Il est des livres dont on passe à côté parce qu’on les a lu trop jeunes. Le Portrait de Dorian Gray, écrit en 1890 par Oscar Wilde, en fait partie. A l’âge de 15 ou 16 ans, il s’agissait d’une lecture obligatoire en cours de français. Malheureusement, à cet âge-là, je passais l’essentiel de mes journées à refuser les obligations. On ne peut pas dire que je ne lisais pas, non. Mais par principe, je refusais toute lecture imposée. Je l’avais donc vaguement parcouru, suffisamment pour répondre aux questions de l’examen mais pas assez pour m’en souvenir vraiment.
C’est donc une redécouverte de l’été que la lecture du Portrait de Dorian Gray.
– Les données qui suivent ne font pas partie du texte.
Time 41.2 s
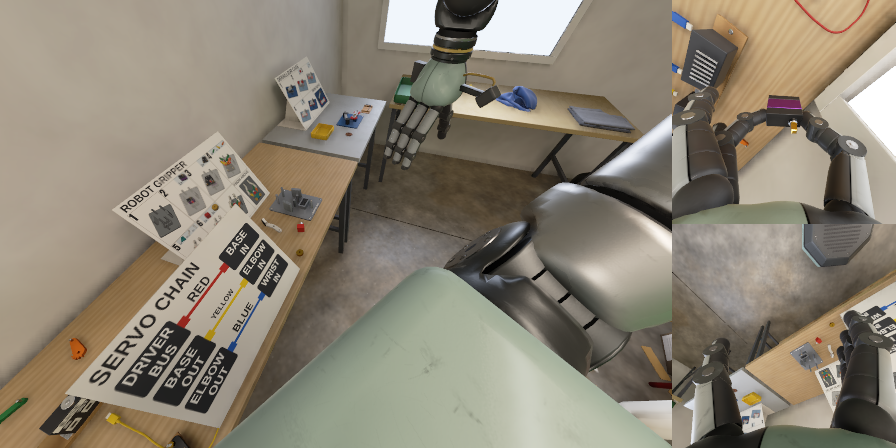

J’avais gardé en tête le côté vaguement fantastique du tableau qui se transforme, mais j’étais totalement passé à côté de la lutte entre le Bien et le Mal et de leurs représentations sous les traits des personnages : Harry, Basil, Sybil et bien sûr, Dorian. Oscar Wilde y dépeint aussi les bas-fonds londoniens, les fumeries d’opium et la grande hypocrisie des salons bourgeois de l’époque, où le « bon mot » fait (ou défait) la gloire et la réputation des lords et des dandys (les femmes ont peu de place dans ce roman et sont souvent dépeintes sous des traits peu flatteurs).
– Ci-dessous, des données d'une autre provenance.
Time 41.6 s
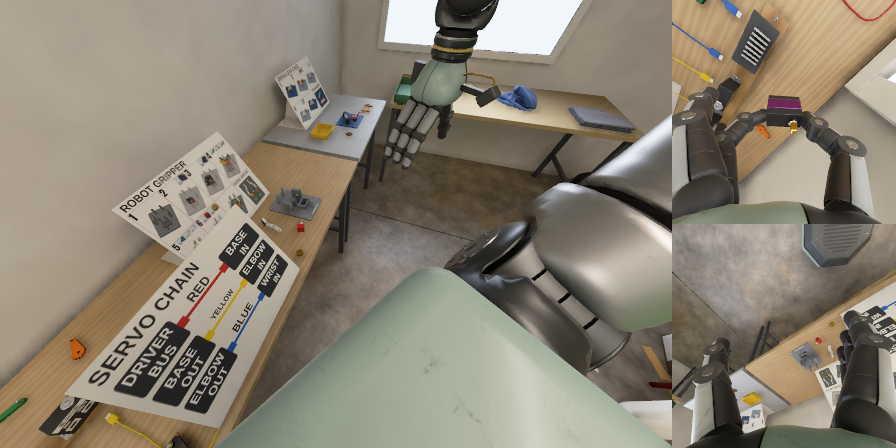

“L’homme veut être le premier amour de la femme, alors que la femme veut être le dernier amour de l’homme.”
Le Portrait de Dorian Gray
On a souvent dit que le tableau « vieillissait » à la place de Dorian qui, lui, garde la fraicheur de la jeunesse. Je trouve cela réducteur. Plus qu’un simple vieillissement, le portrait reflète surtout l’âme de Dorian et ses tourments, son cynisme et la noirceur des ses actes.
Subtilement, Oscar Wilde effleure aussi le sujet de l’homosexualité, pour laquelle il sera lui-même condamné et emprisonné quelques années plus tard. Il se permet d’inclure une longue déclaration d’amour, que fait Basil à Dorian, sans jamais parler d’homosexualité ouvertement, bien sûr, la morale de l’époque ne l’aurait pas supportée. Mais il s’agit cependant bien d’une déclaration, même si nous n’en avons qu’une version expurgée, Oscar Wilde a effectivement revu son manuscrit, la première version ayant été jugée trop scandaleuse.
« Les folies sont les seules choses qu’on ne regrette jamais. »
Le Portrait de Dorian Gray
Le Portrait de Dorian Gray est à la fois un conte fantastique et philosophique qui, s’il présente parfois quelques longueurs et digressions (à mon humble avis), se laisse (re)lire avec plaisir, ne serait-ce que pour apprécier l’écriture incisive d’Oscar Wilde, dont ce fut là le seul et unique roman.